Tree: This provides the structure of a scenario tree. It stores all the information of a tree. These information includes the name of the tree, the parent of each node, the state of each node and the probabilities from one node to another. An initial tree can be generated by Tree([bstructure],dimension) where bstructure is a vector of the branching structure of the tree and dimension is the dimension of states of nodes in the tree, where dimension = 1 indicates that each node of the tree takes just one value.
Scenario tree approximation: It returns a valuated probability scenario tree that approximates the stochastic process in the best possible way. The function tree_approximation!(Tree([bstructure], dimension), path, nIterations, p=2, r=2) takes: A scenario tree object from the Tree() function with a certain branching structure, a function generating trajectories, number of iterations, choice p of the norm (Example: max = 0, sum = 1, Euclidean = 2 (default)), and multistage distance parameter (r = 2 (default)). The number of iterations also represents the number of trajectories from the process function that we want to improve the scenario tree. For each iteration, we perform the stochastic approximation process which modifies one path in the tree towards the new trajectory and hence the approximating quality of the tree is improved in each iteration.
Scenario lattice approximation: It is used to approximate Markovian processes. As already indicated, scenario lattices are natural discretization of Markov processes. The function lattice_approximation([bstructure], path, nIterations, r = 2, dim = 1) takes: the branching structure of the lattice, function generating trajectories from a stochastic process, the number of iterations, multistage distance parameter r (default r = 2) and the dimension dim which you are working on . The scenario lattice approximation follows the the same procedure as scenario tree approximation but here we find the closest lattice entry and use samples from the process function to improve it.
Generation of scenarios from data: This is a non-parametric technique for generating samples from a given limited data with unknown distribution.
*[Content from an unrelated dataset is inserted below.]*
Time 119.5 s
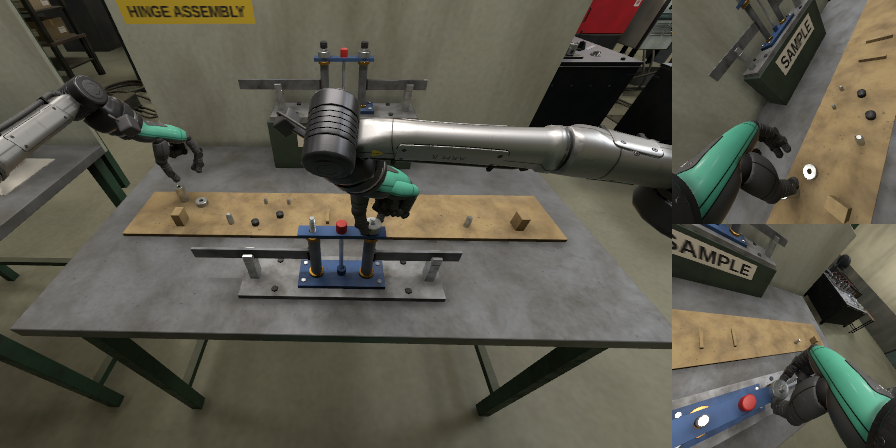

We use this process to generate new but different samples based of the data given using the conditional density estimation techniques. The new samples can then be used to generate scenario trees and scenario lattices. The function kernel_scenarios(data, KernelDistribution = Logistic; Markovian = true) takes: 1. A limited two dimensional data (i.e., N x T matrix where N is the number of trajectories and T is the number of stages, 2. Kernel Distribution is the distribution that you want to use for the kernels. The default distribution is Logistic distribution. The user is free to choose any distribution he/she wishes from the package Distributions.jl, and, 3. an optional keyword to determine whether the trajectories generated are Markovian or not. When you set Markovian = true, the trajectories here are Markovian and are used to approximate a scenario lattice. Similarly, if you set Markovian = false, the trajectories are non-Markovian and are to generate scenario trees.